As a campaign, we’re going to ramp up [these efforts] even more. We’re going to make sure that everybody knows how you can vote, how we can get you to vote and make sure that we spread the word. We’re going to continue to fight for more access and not less.
A lawsuit was filed in December against the governor and other state officials arguing that people incarcerated in the state — who are detained awaiting trial or have been convicted of a non-disqualifying misdemeanor — are eligible voters, but the state is disenfranchising them. What are your thoughts on this? And what kind of effect do you think this will have on voters?
Our goal should be: if you are eligible to vote, we need to make sure that you have access to the ballot. If we take away the ability for you to do it, that’s a problem.
You get one vote, whether you’re a gazillionaire or whether you don’t have means. And so for us, we want people to see their connection to the vote, the connection from clean water to the vote, the connection from your reproductive freedoms to your vote. And so our goal is to encourage people and to motivate them and to give them the actual opportunities to vote.
Your Republican opponent, Eric Hansen, has a section on his website titled Defending Democracy, and it only focuses on protecting democracy abroad and foreign threats. If you had a section on your website called Defending Democracy, what would be included?
[Voting] is such a precious right, and we want to help people to exercise it. I support the For the People Act and the John Lewis Voting Advancement Rights Act because one deals with historic discrimination and the other deals with things like same-day registration, access, early voting and voter protection from intimidation. We’ve got a former president that has made people afraid to work at the polls. As we look at democracy, we want to make the tent bigger, not smaller.

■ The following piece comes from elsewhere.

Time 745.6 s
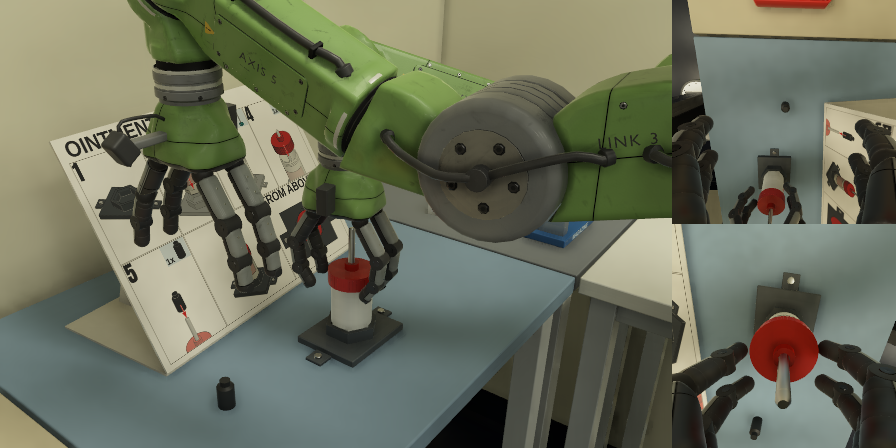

On the day that I was sworn into Congress, I knew it was going to be a special day. We were making Delaware history, and I wanted to wear something special or carry something special. And my sister found a document that allowed our great, great, great grandfather, who had been enslaved, to have the right to vote. We turned it into a scarf that I carried on the day that I was sworn in. It’s the Returns of Qualified Voters and Reconstruction Oath from 1867. On the bottom is an X. He couldn’t even read or write, but he marked his X to have this precious freedom.

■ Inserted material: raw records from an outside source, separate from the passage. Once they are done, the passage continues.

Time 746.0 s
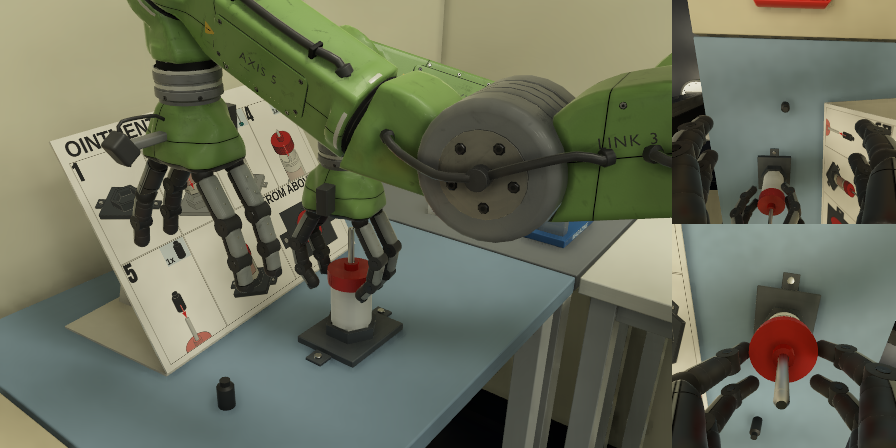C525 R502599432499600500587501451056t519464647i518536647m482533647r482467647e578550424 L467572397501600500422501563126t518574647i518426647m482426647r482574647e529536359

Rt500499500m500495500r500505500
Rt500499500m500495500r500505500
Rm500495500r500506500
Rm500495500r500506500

I also had this scarf with me on the day of the insurrection. And people ask, what’s the best day I’ve had in Congress, and what’s the worst? It’s the same day. It was the worst day because we saw people with Confederate flags storming our Capitol and trying to take away this incredible democracy we have. But, it was the best day because we went back at two or three in the morning, and we certified the election of [President] Joe Biden and [Vice President] Kamala Harris. And so for me, what is on that page is the vision of all of us coming together in a democratic way to exercise our right to vote and to participate. To me, protecting those freedoms and protecting those rights is really what this moment is about.
Your first job was at a McDonald’s in Wilmington, Delaware, so I wanted to ask you, what is your go-to McDonald’s order?
My team will tell you: I literally have to have a little bit of everything. So I’ll go small. I’ll start with a happy meal of the cheeseburger and fries, but then I have to add some nuggets to it. And then on the cheeseburger, I might ask for some Big Mac sauce and some lettuce because I used to work there, and I would make Little Macs instead of Big Macs.
It’s funny; we were just in an airport recently and I said, I’m gonna have to go to McDonald’s. I can’t figure out [what to get] from these other restaurants here. And [my team] was like, you feel so bad about that, don’t you? I can even do the old jingle for those who are old enough to know the Big Mac jingle. I still know it in my heart. So, thanks for that question.